Uh, Eartha ... uh, Miss Kitt, is it true that black women are sexier than white women?

"I think white women have more hangups about sex. Black women have their share of hangups, too, but not about sex. They're less inhibited."

"The whites have been so busy making money they haven't had time to be uninhibited. Me, I'm basically shy. And if an audience is uptight I can feel it. That's the only time my work seems like work.

"Every audience is different so every act is different. I play to their mood and it's got to be natural vibrations. Sometimes the audience will strike me as funny. As the evening wears on the alcohol breaks down their mental chastity belts and they are there to enjoy."

Miss Kitt stirred, yawning like a pampered panther on the cushion. My broken record started scratching again ...

"... Sexy bones, sexy bones, uh, dah, dah DAH!"

"America?" she asks rhetorically, arching her trig and very sensual back. "America is the greatest country in the world. I know. I've lived in many and been in most. America is the best. It's what's being done to America that I hate. We're too great a nation to allow ourselves to be afraid of things like freedom of speech. And we shouldn't allow ourselves to be duped into paying for things like wars we don't believe in.

"The kids are the real patriots today. They're really in love with America. The older ones who pay the taxes are the angriest men in the world but they do nothing about their anger. They feel helpless to change things. But if they don't, nobody else will. Wars won't end by themselves — race relations won't improve by themselves. And violence and building burning won't help either.

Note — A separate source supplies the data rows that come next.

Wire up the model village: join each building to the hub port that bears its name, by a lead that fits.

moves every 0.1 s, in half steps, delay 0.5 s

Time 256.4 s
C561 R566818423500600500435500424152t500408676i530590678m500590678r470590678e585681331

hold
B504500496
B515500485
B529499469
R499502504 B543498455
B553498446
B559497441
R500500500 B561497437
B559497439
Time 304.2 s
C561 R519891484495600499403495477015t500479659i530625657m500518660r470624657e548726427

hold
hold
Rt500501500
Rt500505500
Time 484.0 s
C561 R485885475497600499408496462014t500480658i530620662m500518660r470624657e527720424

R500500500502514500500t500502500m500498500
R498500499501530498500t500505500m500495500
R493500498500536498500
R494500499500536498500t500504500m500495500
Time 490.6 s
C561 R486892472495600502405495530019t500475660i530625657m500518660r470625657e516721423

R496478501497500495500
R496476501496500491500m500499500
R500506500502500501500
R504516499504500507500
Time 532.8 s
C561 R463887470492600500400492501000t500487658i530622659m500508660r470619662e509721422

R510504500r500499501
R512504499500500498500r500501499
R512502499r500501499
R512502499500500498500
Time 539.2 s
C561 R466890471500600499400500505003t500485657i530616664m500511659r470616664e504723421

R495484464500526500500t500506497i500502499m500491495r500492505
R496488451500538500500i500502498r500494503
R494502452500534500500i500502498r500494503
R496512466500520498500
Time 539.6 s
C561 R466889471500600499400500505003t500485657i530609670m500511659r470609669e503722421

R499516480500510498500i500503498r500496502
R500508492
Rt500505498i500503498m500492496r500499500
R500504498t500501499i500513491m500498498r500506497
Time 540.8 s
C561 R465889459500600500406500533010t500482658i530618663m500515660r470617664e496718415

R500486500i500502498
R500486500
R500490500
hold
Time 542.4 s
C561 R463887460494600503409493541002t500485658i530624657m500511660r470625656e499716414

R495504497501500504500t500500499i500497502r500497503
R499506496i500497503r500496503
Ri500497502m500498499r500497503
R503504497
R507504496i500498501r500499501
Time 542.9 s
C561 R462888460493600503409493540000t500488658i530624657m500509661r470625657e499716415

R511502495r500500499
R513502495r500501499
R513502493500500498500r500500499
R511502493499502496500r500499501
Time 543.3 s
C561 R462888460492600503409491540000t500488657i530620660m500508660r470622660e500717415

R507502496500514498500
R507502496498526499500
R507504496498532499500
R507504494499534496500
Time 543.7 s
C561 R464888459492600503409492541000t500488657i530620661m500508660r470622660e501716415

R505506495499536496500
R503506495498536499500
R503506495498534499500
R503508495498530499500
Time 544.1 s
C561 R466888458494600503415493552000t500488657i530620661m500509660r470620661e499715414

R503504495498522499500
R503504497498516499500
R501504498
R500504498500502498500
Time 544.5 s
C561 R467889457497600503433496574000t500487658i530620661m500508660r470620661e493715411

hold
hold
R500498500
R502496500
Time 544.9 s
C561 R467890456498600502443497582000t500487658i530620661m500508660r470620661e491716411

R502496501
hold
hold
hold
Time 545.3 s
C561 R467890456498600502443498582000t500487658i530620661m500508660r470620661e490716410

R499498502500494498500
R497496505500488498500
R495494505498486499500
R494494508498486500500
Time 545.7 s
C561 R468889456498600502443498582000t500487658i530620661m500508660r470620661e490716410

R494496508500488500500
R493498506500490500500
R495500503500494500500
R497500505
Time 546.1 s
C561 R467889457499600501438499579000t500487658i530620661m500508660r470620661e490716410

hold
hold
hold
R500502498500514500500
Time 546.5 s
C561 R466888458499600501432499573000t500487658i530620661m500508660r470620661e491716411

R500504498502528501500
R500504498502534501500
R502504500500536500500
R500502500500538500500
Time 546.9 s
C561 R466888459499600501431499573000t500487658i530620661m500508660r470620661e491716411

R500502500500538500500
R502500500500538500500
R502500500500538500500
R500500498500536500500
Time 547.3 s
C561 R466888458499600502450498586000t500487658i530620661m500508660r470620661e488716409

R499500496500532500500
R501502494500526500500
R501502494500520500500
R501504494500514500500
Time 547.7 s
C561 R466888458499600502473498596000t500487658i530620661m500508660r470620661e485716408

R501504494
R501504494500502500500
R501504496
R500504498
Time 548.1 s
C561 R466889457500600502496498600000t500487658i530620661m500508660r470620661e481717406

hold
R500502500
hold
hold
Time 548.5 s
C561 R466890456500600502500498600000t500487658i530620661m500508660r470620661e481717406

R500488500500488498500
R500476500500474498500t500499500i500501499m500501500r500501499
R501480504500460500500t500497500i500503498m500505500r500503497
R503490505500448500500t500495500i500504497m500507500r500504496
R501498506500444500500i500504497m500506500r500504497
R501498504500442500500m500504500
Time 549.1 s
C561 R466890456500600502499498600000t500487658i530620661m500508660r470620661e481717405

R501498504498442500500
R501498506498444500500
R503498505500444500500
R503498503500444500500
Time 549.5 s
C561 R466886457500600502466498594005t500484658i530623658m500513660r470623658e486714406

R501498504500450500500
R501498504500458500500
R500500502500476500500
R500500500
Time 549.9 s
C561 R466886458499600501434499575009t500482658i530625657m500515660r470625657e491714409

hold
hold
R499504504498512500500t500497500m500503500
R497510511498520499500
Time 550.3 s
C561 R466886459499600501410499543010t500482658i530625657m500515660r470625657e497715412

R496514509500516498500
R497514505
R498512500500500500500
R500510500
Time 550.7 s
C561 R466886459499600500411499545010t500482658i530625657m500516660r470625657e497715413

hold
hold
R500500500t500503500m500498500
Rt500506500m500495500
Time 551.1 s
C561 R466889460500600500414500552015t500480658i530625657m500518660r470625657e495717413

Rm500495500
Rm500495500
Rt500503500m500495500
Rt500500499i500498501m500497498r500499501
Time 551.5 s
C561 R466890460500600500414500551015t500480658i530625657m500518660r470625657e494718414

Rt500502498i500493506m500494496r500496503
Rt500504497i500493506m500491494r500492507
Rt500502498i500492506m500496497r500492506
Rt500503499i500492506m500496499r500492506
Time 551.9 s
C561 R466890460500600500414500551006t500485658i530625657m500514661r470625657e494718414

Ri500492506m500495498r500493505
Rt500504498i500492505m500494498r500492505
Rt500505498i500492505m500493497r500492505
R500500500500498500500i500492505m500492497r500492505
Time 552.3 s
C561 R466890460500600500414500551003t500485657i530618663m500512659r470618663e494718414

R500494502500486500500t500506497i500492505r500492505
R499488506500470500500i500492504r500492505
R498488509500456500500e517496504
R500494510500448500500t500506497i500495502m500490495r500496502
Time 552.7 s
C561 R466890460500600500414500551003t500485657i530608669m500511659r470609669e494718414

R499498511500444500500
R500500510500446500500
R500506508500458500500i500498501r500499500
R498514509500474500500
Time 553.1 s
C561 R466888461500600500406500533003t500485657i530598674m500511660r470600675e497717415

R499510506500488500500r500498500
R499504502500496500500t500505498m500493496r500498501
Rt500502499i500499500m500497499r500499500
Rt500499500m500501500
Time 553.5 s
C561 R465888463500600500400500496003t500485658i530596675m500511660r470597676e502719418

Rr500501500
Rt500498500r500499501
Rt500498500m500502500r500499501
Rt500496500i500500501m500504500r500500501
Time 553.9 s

The militants who burn aren't the kind of people who build. They're the kids who listened to their angry parents.

"We're supposed to love each other and if we do what do we need guns for? War is an economic thing. It needs taxes to pay for itself. That's a very tangible way for a citizen to protest — not pay his taxes. He can write letters, too, he can call his congressman and he can march. So far only small groups have marched and they don't make a big impression on anybody. But if the whole damned country got up and marched somebody would notice! They can't put the whole nation in jail.

"I see my role in the effort as an agitator. And I'll keep writing and speaking and harassing the Establishment as long as I can."

Yeah, swell, but Miss Kitt, doesn't all that sometimes get a girl like you in trouble. I mean, that thing with Lady Bird when you ...

Meeee-owwww-urrrr! Out come the fangs and the split marbles flash in the depths of her brown, oval eyes.

"OK, I made some waves at a White House tea party when I spoke out to Lady Bird Johnson on the Vietnam war issue. Well, my nightclub act was cancelled right after it happened. And several more cancellations followed. It's kept me off television talk shows for more than a year, too. They're afraid of what I might say, I guess.

"But as far as the White House incident goes, I said what I believe, which is what the invitation had said they wanted me to do. But the newspapers made it seem as though I'd been rude and I wasn't.

"I said what I thought and I didn't shout. And I'd say it all again."

Ladies and gentlemen, Miss Eartha Kitt!